Over the last year, HHS struggled to fill eight vacancies. An additional four members will be needed when existing members’ four-year terms are up at the end of June.

As seats on the committee sat unfilled, industry news sites like StatNews suggested the committee “appears to be atrophying” and Medriva said there is an “unprecedented lack of expertise in the committee.”

When HHS finally announced the new members to fill the vacancies, it was also reported the new members would be filling spots at last week’s meeting. However, they had not yet taken their positions at the time the meeting occurred on Feb. 28-29.

A CDC spokesperson confirmed to The Defender that nine members have been appointed to the committee, including Dr. Helen Keipp Talbot, an infectious diseases researcher at Vanderbilt University who previously served on the committee from 2018 through 2022 and will rejoin the committee to serve as chair.

Members typically are not eligible for reappointment, but in Talbot’s case, the HHS provided a waiver to that existing policy.

In addition to Talbot, four members will begin their tenure immediately upon submission of paperwork. These include Dr. Denise Jamieson, dean of the University of Iowa Carver College of Medicine; Dr. Yvonne Maldonado, a professor of pediatrics at Stanford University; Dr. Robert Schechter, a medical officer with the California Department of Public Health; and Dr.
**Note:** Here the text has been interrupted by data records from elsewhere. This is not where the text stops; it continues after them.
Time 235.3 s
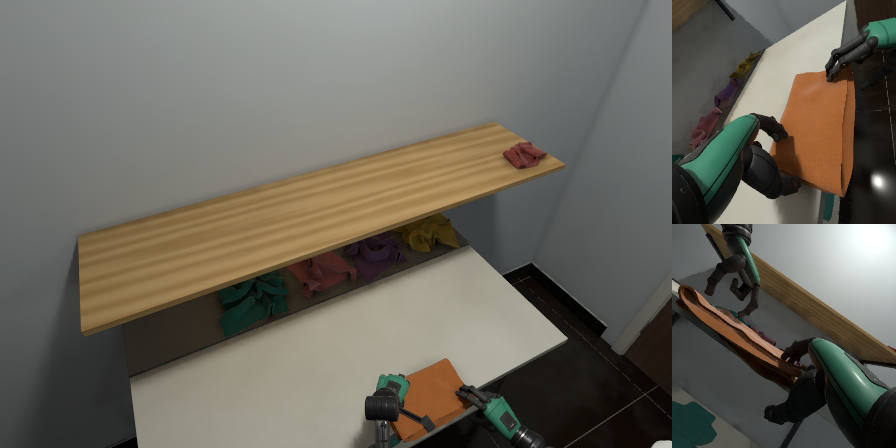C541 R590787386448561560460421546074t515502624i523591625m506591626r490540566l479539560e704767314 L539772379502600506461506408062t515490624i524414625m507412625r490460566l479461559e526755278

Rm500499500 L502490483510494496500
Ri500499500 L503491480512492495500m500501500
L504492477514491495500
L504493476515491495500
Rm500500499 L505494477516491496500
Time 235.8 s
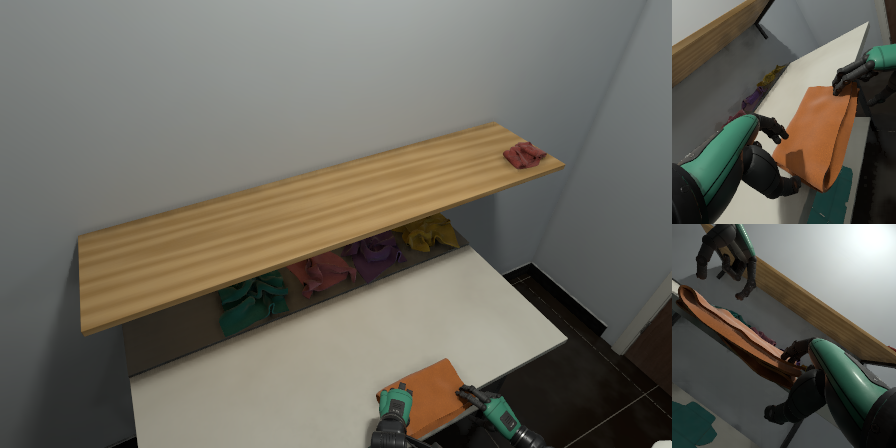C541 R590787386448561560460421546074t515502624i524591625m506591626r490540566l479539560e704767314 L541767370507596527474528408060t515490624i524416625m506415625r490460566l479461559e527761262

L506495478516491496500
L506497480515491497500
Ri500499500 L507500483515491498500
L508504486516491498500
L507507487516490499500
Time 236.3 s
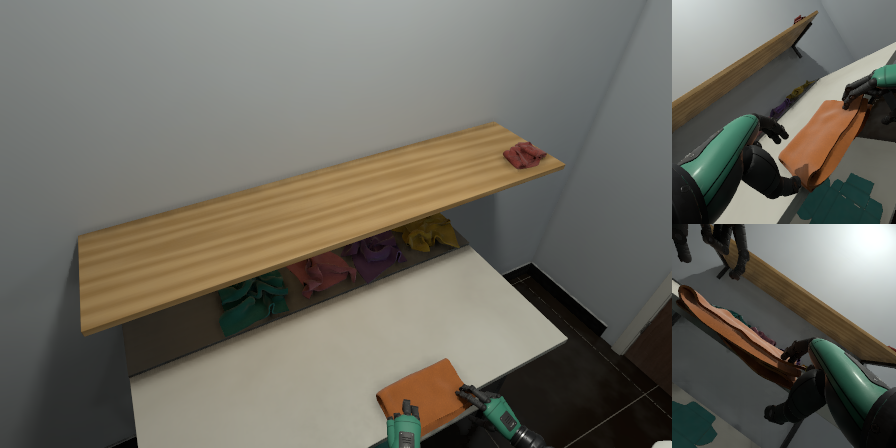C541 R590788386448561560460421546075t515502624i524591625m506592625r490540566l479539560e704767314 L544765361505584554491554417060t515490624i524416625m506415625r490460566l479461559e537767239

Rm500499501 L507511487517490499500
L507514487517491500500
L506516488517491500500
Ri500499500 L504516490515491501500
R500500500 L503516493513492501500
Albert Shaw, an infectious diseases professor at the Yale School of Medicine.

The other appointees will begin on July 1. They include Dr. Edwin Asturias, a pediatric infectious diseases specialist at the Colorado School of Public Health; Noel Brewer, Ph.D., a professor of health behavior at the University of North Carolina; Dr. Helen Chu, an infectious diseases specialist at the University of Washington; and Dr. George Kuchel, a professor of geriatric medicine at the University of Connecticut.

All nine appointees will serve four-year terms.

“Stringent measures and rigorous screening” are reportedly used to avoid the committee members having “real or apparent” conflicts of interest.

However, all of the new appointees except for the public member have received grant funding or consulting fees from major pharmaceutical companies, including vaccine makers like Pfizer, Moderna and Merck, or have worked for HHS or on recent HHS grants developing or testing vaccines or investigating how to improve vaccine uptake.